You may view (and, where applicable, listen to and/or watch) the content and applications available on the Site for your own private non-commercial use. You must not use or allow others to access or use, all or any part of our Site or the contents and/or applications on it for commercial purposes without our permission. Use of all or any part of any Site or the contents and/or applications on it for commercial purposes shall be subject to separate terms and conditions and may be subject to a fee.

You may occasionally print individual pages of any Site for your private non-commercial use, provided that such printing is not substantial or systematic and our trade marks, copyright notices and trade mark notices are not removed.

You must not (whether directly or indirectly) (a) distribute, transmit, syndicate, sell or offer to sell or otherwise make available all or any part of any Site or in any way seek to commercialize all or part of the combination of materials which together constitute the Site, (b) distribute, transmit, syndicate, sell or offer to sell or otherwise make available any content, files, feeds or data from a Site, whether publically available or not, except as specifically permitted by that Site and in compliance with any applicable conditions or restrictions or (c) copy, download, or store any content, files, feeds or data from any Site, whether publically available or not, to make or populate a database or publication of any kind whatsoever unless is it is copying of an insubstantial part of any such material for your personal use.

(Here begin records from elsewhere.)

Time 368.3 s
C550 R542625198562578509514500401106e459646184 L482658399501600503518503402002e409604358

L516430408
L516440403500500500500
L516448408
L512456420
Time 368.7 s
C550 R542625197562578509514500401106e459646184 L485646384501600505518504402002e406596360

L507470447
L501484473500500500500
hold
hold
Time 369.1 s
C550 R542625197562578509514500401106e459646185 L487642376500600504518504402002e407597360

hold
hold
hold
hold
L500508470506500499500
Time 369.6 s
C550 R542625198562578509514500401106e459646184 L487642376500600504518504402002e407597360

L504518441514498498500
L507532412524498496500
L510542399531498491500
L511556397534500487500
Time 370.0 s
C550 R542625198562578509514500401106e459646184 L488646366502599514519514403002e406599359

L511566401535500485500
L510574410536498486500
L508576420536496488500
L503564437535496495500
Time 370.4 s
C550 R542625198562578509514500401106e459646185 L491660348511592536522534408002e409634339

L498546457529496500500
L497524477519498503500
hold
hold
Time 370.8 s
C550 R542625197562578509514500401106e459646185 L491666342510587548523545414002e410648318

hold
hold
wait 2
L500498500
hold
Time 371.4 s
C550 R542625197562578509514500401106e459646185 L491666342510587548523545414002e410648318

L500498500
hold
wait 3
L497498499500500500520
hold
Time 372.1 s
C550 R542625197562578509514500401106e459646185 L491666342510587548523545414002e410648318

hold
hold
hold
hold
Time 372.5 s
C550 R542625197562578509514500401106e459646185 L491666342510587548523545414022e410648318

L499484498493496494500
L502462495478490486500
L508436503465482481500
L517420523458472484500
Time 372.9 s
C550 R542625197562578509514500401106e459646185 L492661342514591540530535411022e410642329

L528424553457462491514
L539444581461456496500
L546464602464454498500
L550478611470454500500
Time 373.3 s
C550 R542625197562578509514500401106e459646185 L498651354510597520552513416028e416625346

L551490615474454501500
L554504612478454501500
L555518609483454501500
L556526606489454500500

If you are required to register to use the Site, it is your responsibility to provide accurate and complete registration details and to keep such details up to date. We are entitled to rely on any such registration details you provide to us.

Your registration with the Site must be in your own real, name, not under any false or assumed name and not with any other person’s identity. You must not pretend to be a different person. You must provide a valid email address when you register for any Site. If you provide an email address to us then you warrant to us that you are entitled to receive email to such email address.

If you are required to register to use the Site, you are responsible for everything done using your registration details. You must not disclose your login details to any other person. If you think that another person may have access to, or be using, your registration details, you must inform us immediately.

TBT may suspend, terminate or prevent your account and/or your access to any or all Site(s) at its sole discretion. Where TBT suspends, terminates or prevents your registration, you must not attempt to re-register or submit any content, material or applications without our prior written consent.

TBT may suspend, terminate or prevent your account and/or your access to TBT’s at its sole discretion. Where TBT suspends, terminates or prevents your registration, you must not attempt to re-register or submit any content, material or applications without our prior written consent.

Any dispute or claim arising out of or in connection with them or their subject matter or formation (including non-contractual disputes or claims), shall be governed by and construed in accordance with the laws of California and you agree to submit to the exclusive jurisdiction of the courts located in Los Angeles County, California. In the event of any legal action arising from or relating to these Terms of Use or your use of any Site, you hereby waive the right to a jury trial.